Saíram 14 jogadores: Henrique, Carlinhos Paraíba, Juninho, Cleber Santana, Juan, Bruno Uvini, Sergio Mota, Iván Piris, Rivaldo, Dagoberto, Xandão, Marlos, Jean, Fernandinho.
- 2013. Chegaram 15 jogadores: Negueba, Aloísio, Carleto, Lúcio, Wallyson, Silvinho, Juan, Mateus Caramelo, Roni, Renan Ribeiro, Reinaldo, Clemente Rodriguez, Antônio Carlos, Welliton, Roger Carvalho.
Saíram 15 jogadores: Zé Vitor, Régis, Casemiro, Henrique Miranda, Cañete, João Filipe, Luiz Eduardo, Cortez, Rhodolfo, Roni, Lucas, Willian José, Paulo Assunção, Cícero, Wallyson.
- 2014. Chegaram 7 jogadores: Luis Ricardo, Cañete, Alvaro Pereira, Dorlán Pabón, Souza, Alexandre Pato, Hudson.
Saíram 10 jogadores: Carleto, Rafael Tolói, Lucas Farias, Negueba, Welliton, Lúcio, Aloísio, Silvinho, Jadson, Roger Carvalho.

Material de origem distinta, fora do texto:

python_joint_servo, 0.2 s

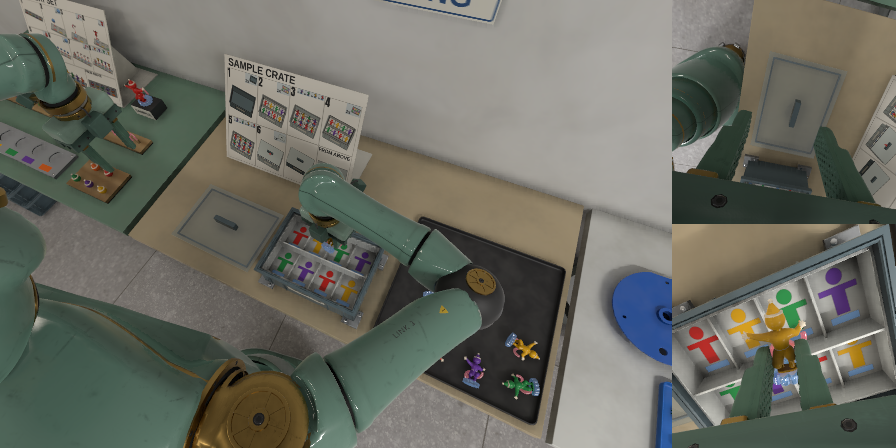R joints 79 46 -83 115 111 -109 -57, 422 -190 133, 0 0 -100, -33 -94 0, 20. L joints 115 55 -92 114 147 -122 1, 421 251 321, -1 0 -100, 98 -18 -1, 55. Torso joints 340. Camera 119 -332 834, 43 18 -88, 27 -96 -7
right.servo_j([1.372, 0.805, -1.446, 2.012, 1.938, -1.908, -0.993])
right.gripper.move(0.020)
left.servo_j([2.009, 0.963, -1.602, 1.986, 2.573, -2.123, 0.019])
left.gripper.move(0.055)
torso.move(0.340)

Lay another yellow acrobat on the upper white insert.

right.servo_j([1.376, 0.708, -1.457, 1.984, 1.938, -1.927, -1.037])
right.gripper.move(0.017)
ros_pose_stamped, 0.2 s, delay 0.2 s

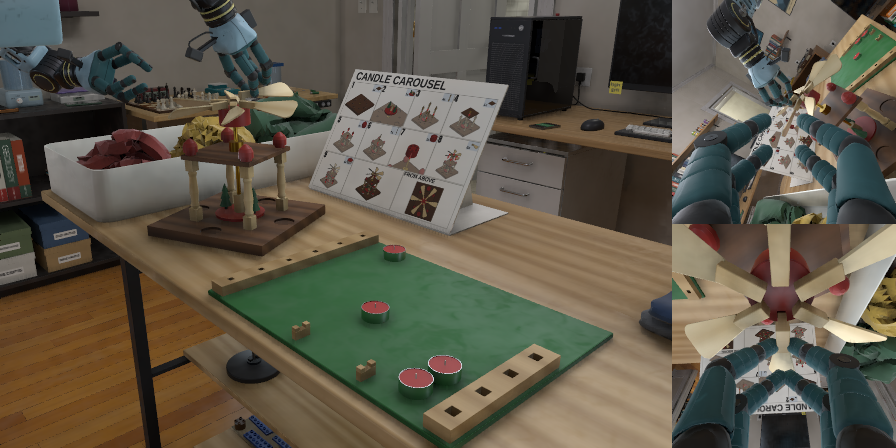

Na contabilização acima, provavelmente alguns garotos da base não foram considerados, mas, notem: desde 2008 chegaram 84 jogadores e saíram 94. Até o final deste ano a conta irá subir. Nenhuma equipe de futebol suportaria tanta instabilidade. E observem que, a maioria desses jogadores, diga-se, de péssima qualidade, foram contratados para serem titulares.
A sequência de times ruins foi o principal motivo para o insucesso de muitos jogadores de Cotia. Jovens precisam de bom ambiente e time montado para se desenvolver.
O São Paulo entrou na onda dos clubes cheios de esquemas com empresários. Transformou-se em vitrine para jogadores sem nome, ou em baixa. Tornou-se um balcão de negócios. O fato de sair um time e meio para a chegada outro time e meio por ano significou ganhos importantes para alguns.
Existem instituições financeiras que lavam dinheiro oriundo de operações suspeitas. Existem clubes de futebol usados para alavancar imagem de jogadores desconhecidos e, assim, ganharem grife no mercado. Acontece com a seleção brasileira nos períodos de amistosos inúteis. Aconteceu no São Paulo Futebol Clube.
É a explicação convincente e plausível para entender, porque o São Paulo é o clube que pior contrata, mas o que melhor vende. A meta é o lucro, a curto prazo. Pouco importa vencer títulos. No São Paulo, futebol virou business, e só. Pensamento tipicamente limitado dos dirigentes brasileiros.

A maior força do faturamento de um clube reside no trabalho sério que leva à conquistas. Títulos valorizam a marca e os jogadores, atraem mais torcedores, aumentam a exposição na mídia, atraem patrocinadores mais fortes. São as conquistas que agigantam um clube de futebol.
No São Paulo, esqueceram a vanguarda, modernidade e inovação – essências históricas que permeavam o Morumbi. Hoje, grandes clubes estão seguindo a profissionalização, gestão séria e foco no resultado. Juvenal virou dono do clube. Mandou e desmandou. E deixou assuntos primordiais para gente sem conhecimento. Entrou na contra mão.
No SPCF – São Paulo Clube Futebol de Juvenal – o poder absoluto foi absolutamente ineficaz. No futebol, a boleirada possui várias faces. Portanto, a rigidez de uma única linha, rígida e central, nunca permitiria que desse liga. A centralização de tudo atrasou a gestão do futebol. Por isso o octogenário foi um grande diretor, mas péssimo presidente.
De quebra, a arrogância e a soberba de JJ fizeram do São Paulo o clube mais odiado do país. A exemplo de todos os cartolas que se perpetuam no poder, Juvenal virou uma caricatura, uma patética figura, motivo de riso e chacota. O dirigente que se intitula como mais vitorioso, sai como o mais derrotado após 10 anos como mandatário (1988 – 1990 e 2006 – 2014).